Dates Speaker Topic Writer Draft due Article due
Jan 10–12 Greg Organization and introduction
Jan 17–19 Everyone Four-minute talks (all topics)
Jan 21–28 Greg Review on L-functions and primes in arithmetic progressions: explicit formula, zero-free region, exceptional zeros
Jan 29–Feb 4 Greg Primes in short intervals; irregularities of distribution (the Maier matrix method)
Feb 7–11 Nick Linnik's Theorem on the least prime in an arithmetic progression Colin Feb 21 Feb 28
Feb 14–18 (no class)
Feb 21–25 Justin, Greg Zeros on the critical line Eric Mar 28 Apr 4
Feb 28–Mar 4 Tatchai The large sieve and the Bombieri–Vinogradov Theorem Nick Mar 14 Mar 21
Mar 7–11 Daniel The least quadratic nonresidue and the least primitive root modulo primes (unconditional and conditional results) Carmen Mar 21 Mar 28
Mar 14–18 Eric Analytic number theory without zeros (current work of Granville/Soundararajan)
Mar 21–25 Li Oscillations of error terms, Littlewood's results Tatchai Apr 4 Apr 11
Mar 28–30 Justin, Greg The nonvanishing of L-functions at the critical point and on the real axis
Apr 4–8 Carmen Limiting distributions of explicit formulas and prime number races Daniel Apr 18 Apr 25
Apr 11–15 Colin The Selberg class of L-functions Li Apr 25 May 2
Apr 18 Greg Horizontal distribution of zeros of Dirichlet L-functions; zero-density theorems
Apr 20 Greg Proofs of the prime number theorem that avoid the zeros of ζ(s)

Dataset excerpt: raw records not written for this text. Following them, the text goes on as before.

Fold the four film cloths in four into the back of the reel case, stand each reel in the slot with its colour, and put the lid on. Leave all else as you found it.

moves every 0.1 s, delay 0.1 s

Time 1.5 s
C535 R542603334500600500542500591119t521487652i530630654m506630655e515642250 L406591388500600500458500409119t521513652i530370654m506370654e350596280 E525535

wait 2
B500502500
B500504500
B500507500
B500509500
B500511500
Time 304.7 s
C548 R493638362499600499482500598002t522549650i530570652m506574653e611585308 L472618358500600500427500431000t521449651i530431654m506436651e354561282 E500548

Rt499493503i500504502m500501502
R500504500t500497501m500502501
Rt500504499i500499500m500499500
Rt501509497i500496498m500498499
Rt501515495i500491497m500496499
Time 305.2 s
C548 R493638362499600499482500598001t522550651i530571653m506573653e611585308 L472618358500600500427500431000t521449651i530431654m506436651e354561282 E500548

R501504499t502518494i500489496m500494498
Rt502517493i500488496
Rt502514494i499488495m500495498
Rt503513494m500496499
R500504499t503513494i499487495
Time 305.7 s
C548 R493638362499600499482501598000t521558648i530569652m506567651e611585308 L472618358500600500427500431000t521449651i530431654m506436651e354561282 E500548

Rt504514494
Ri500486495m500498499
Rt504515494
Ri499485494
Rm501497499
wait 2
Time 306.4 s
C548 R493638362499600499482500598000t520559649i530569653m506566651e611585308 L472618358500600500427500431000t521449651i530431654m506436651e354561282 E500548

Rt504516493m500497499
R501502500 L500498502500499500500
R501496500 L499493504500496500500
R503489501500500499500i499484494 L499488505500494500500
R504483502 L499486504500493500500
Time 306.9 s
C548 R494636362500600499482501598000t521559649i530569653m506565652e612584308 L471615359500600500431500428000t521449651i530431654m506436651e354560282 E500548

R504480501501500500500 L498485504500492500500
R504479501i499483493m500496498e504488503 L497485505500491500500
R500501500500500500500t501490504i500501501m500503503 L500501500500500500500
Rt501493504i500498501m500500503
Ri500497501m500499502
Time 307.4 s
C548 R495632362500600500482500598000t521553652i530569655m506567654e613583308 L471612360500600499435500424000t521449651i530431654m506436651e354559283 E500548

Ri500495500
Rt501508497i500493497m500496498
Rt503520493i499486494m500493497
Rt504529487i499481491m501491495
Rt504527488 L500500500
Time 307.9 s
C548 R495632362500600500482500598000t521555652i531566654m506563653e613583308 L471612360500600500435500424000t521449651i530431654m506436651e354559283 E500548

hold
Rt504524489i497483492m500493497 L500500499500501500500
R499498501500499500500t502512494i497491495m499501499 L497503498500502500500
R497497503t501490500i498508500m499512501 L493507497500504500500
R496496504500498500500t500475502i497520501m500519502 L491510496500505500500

References for these topics:

  • H. L. Montgomery and R. C. Vaughan, Multiplicative Number Theory: I. Classical theory (some errata have been posted online)
  • Note: draft versions of some chapters from their future sequel Multiplicative Number Theory: II. Modern developments can be found on the web.
  • H. Iwaniec and E. Kowalski, Analytic Number Theory
  • E. C. Titchmarsh (revised by D. R. Heath-Brown), The Theory of the Riemann Zeta-Function
  • The primary research literature (you can find references in the above books or by speaking with the instructor), almost all of which is searchable at MathSciNet

Possible references for fundamental analytic number theory:

  • H. Davenport, Multiplicative Number Theory
  • A. E. Ingham, The Distribution of Prime Numbers
  • T. M. Apostol, Introduction to Analytic Number Theory
  • P. T. Bateman and H. G. Diamond, Analytic Number Theory: An introductory course

Possible references for elementary number theory:

  • I. Niven, H. S. Zuckerman, and H. L. Montgomery, An Introduction to the Theory of Numbers
  • G. H. Hardy and E. M. Wright, An Introduction to the Theory of Numbers

Use of the web: After the first day, no handouts will be distributed in class. All course materials will be posted on this course web page. All documents will be posted in PDF format and can be read with the free Acrobat reader. You may download the free Acrobat reader at no cost. You may access the course web page on any public terminal at UBC or via your own internet connection.